顾清翊与赵音各坐一边,与赵音阔别多年,其实他也并没有什么话说,除了必要的寒暄与久别重逢的问候外,好像也找不到多余的话题。
千言万语,归纳为长叹一声:“活着回来就好。”
这样,他就无愧于地下长眠的养父了。
没人知道顾清翊没被老侯爷收养之前过的什么日子。
顾清翊自幼流浪在外,吃百家饭长大,三岁被土匪抓去当看门狗,关在狭□□仄的狗笼里时刻监督官兵突袭,那狗笼就两尺高,他长到五岁时,关在里面连身子都站不直,吃的是剩菜馊饭,在笼里吃喝拉撒睡关了五年。
白天偷看土匪练武学招式,晚上看大门。直到官兵扫荡匪寇,他才随难民一路逃到江南谎报年龄参军。
他是军营里出名的怪小孩,从不说话,眼睛幽狠的像野狼,时时提防着别人;十岁的他,战戟都比他高,一上战场,拿着刀杀就红了眼,满脸都是血,他把敌人全看成当年关他的土匪,拼了命的杀敌,建军功。
后来,老侯爷养他陪他供他读书,传他候位,教他为人处世。
是老侯爷,让他从一个怪物,变成稍微正常了点的人。
思及老侯爷教养之恩,感触颇深,顾清翊双眼发红,沉默良久,指尖微微战栗举起杯盏,喝了口热茶。
“你还是和以前那样,不爱说话。”赵音坐在旁边的椅子上,目光深深,像是透过旧时光在看他,“五年了,清翊还是没变。
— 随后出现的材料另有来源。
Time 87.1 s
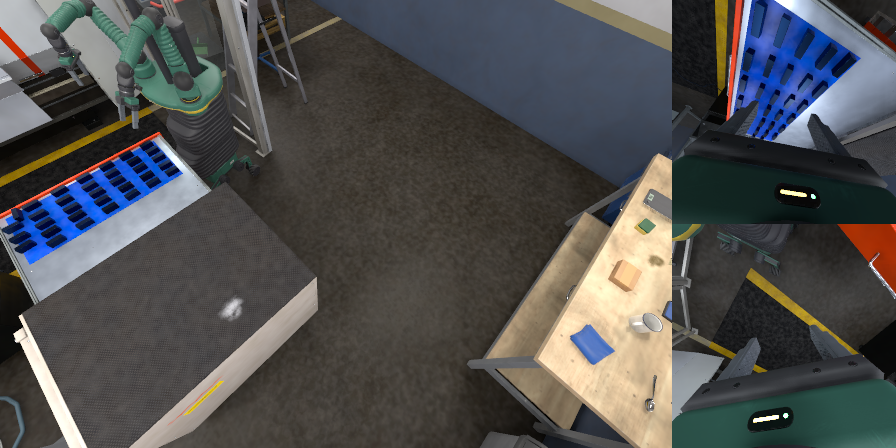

”
“啊不,你也变了。”赵音嗓音婉转,轻轻道,“你娶了妻子。那位雪柠姐姐,有什么地方值得你喜欢啊?居然会让你娶她。”
顾清翊不说话。
赵音也喝了口茶,热茶中升起的腾腾热气,隐没她略有深意的杏眸。
“我晓得你为什么娶她。”
顾清翊还是没说话。
赵音嗳了声,望着屋檐尖角挂着的雨丝,看着青灰色的阴雨天,不经意道:“那你娶了她,还怎么娶我啊?”
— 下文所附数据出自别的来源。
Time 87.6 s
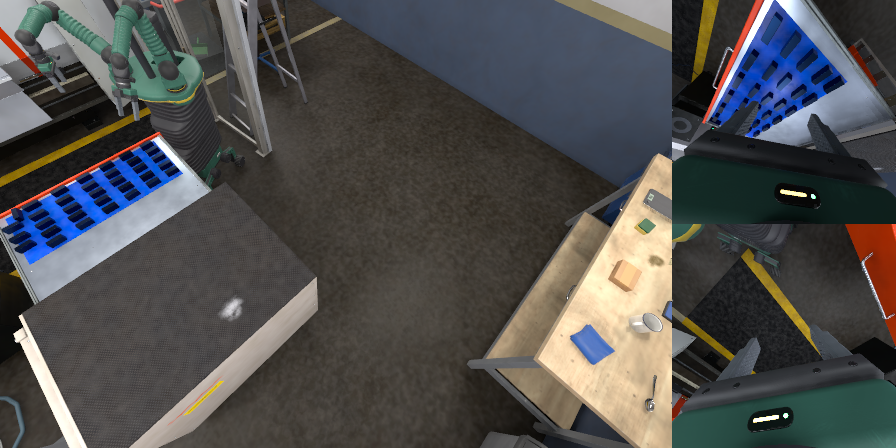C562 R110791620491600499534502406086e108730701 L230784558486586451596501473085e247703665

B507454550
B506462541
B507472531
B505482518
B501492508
顾清翊蹙了眉,这回,他说话了:“阿音,我待你如亲妹。”
“五年前你就是这么说的。”赵音道,“你既然对我没心思,又怎么会娶一个和我有五分像的?”
顾清翊捏紧茶盏。
“我当年没保护好你,对你和义父内疚悔恨颇深。娶她之事,也另有内情。在我娶她的前几个月里,我确实把她当做你,后来,我知道她不是你,她只是她自己。而我,对你好,因为你是我妹妹,是我义父唯一的女儿。”
“那我回来了,你可以把她休了,娶我。父亲临终前有托付你,好好照顾我的。”赵音嗓音很平稳,那语气就好像是在说今天中午吃什么饭,透着势在必得。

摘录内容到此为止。